First, EQT argues that Magnum Hunter did not suffer genuine surprise by EQT's belated Enertia data disclosure because Magnum Hunter possessed the same data EQT used to develop its Enertia worksheets. But as the magistrate judge observed, while the raw data may have originated from Magnum Hunter, because EQT failed to disclose the worksheets, Magnum Hunter was not aware of how Enertia processed the raw data, which of the charges from a thirteen-year period EQT took issue with, or how EQT otherwise used Enertia to calculate damages. This complex commercial dispute between sophisticated businesses is not analogous to the situation we confronted in Howe. There, employees were not penalized for late disclosures because their calculations depended on salary rates and work schedules that, of necessity and by law, were kept by the defendant employer until their belated disclosure. Id. at 748. EQT further argues that Magnum Hunter knew the method EQT used to calculate damages because it was set out in the FOAs and audit report, and Magnum Hunter used this same method to develop P-52 shortly before trial. However, this argument is refuted by EQT's own witness, Bergonzi, who testified at his deposition that EQT supplemented the Mercadante Audit with Enertia-generated data to calculate damages. This method is not set out in the FOAs. EQT also argues that Magnum Hunter had ample opportunity to question Bergonzi about EQT's damage calculation method. But as the magistrate judge observed, Bergonzi did not have the Enertia data at the time of his deposition, so Magnum Hunter did not have a meaningful opportunity to question him on EQT's methodology. The district court correctly adopted the magistrate judge's finding that there was surprise in EQT's late disclosure.

The second and third factors are a party's ability to cure the surprise and potential disruption to the trial. EQT argues that any surprise was curable because Magnum Hunter could have questioned EQT's witnesses about the Enertia data through additional depositions or at trial. It also argues that that the introduction of the Enertia data would not have disrupted trial because it provided Magnum Hunter with the data months before trial. In considering these two factors, the magistrate judge reasonably observed that EQT's late disclosure would have been disruptive to Magnum Hunter at trial, as Magnum Hunter would have had to spend the months leading up to trial reviewing the belated Enertia data and re-deposing Bergonzi rather than preparing for trial. EQT's proposed solution would require Magnum Hunter, the non-defaulting party, to bear the effort and expense necessary to cure EQT's failure to disclose.

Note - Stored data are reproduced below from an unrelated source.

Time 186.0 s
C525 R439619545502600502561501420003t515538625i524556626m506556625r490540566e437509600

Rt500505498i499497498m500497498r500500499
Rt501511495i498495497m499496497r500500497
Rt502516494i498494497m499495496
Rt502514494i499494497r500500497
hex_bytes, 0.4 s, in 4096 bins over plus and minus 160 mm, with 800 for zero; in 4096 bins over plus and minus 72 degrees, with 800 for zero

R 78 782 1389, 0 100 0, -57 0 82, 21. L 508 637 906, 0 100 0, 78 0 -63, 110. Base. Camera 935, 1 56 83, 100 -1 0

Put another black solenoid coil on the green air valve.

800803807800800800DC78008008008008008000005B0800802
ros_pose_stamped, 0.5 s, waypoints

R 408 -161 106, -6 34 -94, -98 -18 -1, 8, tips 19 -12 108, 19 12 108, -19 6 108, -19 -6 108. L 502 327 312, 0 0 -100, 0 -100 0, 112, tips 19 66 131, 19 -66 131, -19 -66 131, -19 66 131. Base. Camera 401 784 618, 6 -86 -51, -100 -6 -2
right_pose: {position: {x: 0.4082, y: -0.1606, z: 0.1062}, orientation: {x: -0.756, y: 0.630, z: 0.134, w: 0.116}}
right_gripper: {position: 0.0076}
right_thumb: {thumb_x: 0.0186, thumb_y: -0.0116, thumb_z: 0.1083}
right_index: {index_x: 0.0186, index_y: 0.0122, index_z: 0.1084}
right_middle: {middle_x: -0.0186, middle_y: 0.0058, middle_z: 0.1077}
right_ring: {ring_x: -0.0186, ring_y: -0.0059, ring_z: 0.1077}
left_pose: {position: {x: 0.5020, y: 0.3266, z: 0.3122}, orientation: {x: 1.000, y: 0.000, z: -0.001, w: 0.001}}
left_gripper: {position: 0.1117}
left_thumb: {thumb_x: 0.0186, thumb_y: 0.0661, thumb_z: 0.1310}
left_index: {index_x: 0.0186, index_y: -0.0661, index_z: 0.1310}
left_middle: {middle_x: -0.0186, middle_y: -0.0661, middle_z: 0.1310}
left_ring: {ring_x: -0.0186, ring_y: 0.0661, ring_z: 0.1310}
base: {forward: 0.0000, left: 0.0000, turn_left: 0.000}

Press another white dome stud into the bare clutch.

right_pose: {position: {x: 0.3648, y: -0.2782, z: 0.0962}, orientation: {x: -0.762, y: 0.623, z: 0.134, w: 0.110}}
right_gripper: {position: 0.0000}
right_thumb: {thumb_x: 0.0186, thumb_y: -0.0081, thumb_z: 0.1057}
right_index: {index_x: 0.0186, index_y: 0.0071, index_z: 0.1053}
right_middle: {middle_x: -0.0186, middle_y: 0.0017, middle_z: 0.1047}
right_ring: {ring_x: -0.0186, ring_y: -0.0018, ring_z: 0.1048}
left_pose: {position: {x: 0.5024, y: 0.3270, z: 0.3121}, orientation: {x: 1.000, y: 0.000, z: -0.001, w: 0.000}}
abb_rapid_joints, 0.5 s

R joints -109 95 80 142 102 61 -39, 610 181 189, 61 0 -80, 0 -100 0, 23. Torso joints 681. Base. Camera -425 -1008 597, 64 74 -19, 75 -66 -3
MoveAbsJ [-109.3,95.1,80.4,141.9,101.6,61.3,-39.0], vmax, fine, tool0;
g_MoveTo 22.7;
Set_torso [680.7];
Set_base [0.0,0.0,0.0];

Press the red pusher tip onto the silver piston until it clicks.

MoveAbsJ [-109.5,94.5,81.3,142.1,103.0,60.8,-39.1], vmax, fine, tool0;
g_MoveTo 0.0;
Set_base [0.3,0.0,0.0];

This would arguably reward EQT for its untimeliness and does nothing to deter similar conduct from future litigants. See NHL v. Metro. Hockey Club, 427 U.S. 639, 643 (1976). On the other hand, we have held that the ability to cross-examine witnesses about late disclosures during trial both provided an opportunity to remedy surprise and minimized impact on the trial. See Howe, 801 F.3d at 749 (finding an opportunity to remedy surprise in part because "Akron could have explored the problems with Carr's method for calculating back pay by cross-examining Carr and the other twenty-two Plaintiffs during the retrial," and holding trial was not significantly disrupted because, "[w]hen the Plaintiffs disclosed Exhibit 208, the retrial had not commenced, and therefore Akron still had an opportunity to cross-examine Carr, Snyder, and the other twenty-one Plaintiffs"). These two factors therefore seem to be neutral, not pulling clearly in favor of or against imposition of the discovery sanction.

Fourth, EQT argues that the importance of the evidence weighs in its favor because the district court's sanction effectively dismissed a substantial portion of one of its claims. According to EQT, because it was barred from introducing any evidence on its damages from 2002 to 2010, the district court dismissed that subset of Count V. The district court ultimately ruled that EQT "failed to prove damages from alleged improper deductions [from 2002 to 2010] . . . and thus cannot prevail on a breach of contract claim under Kentucky law." R. 122, Findings of Fact, Page ID 5572. The court stated in a footnote that it had previously "held that contractual language requiring certain claims to be brought in a 24-month period barred EQT from pursuing some claims in this case," but explained that "because the Court finds that EQT has failed to prove damages on these claims the Court sees no reason to revisit or further examine [EQT's other] arguments." Id. The district court seems to have relied exclusively on the lack of admissible evidence to support its dismissal of the 2002 to 2010 claims. Because of the discovery sanction, EQT lost on a substantial portion of its claim. The excluded evidence was therefore highly important.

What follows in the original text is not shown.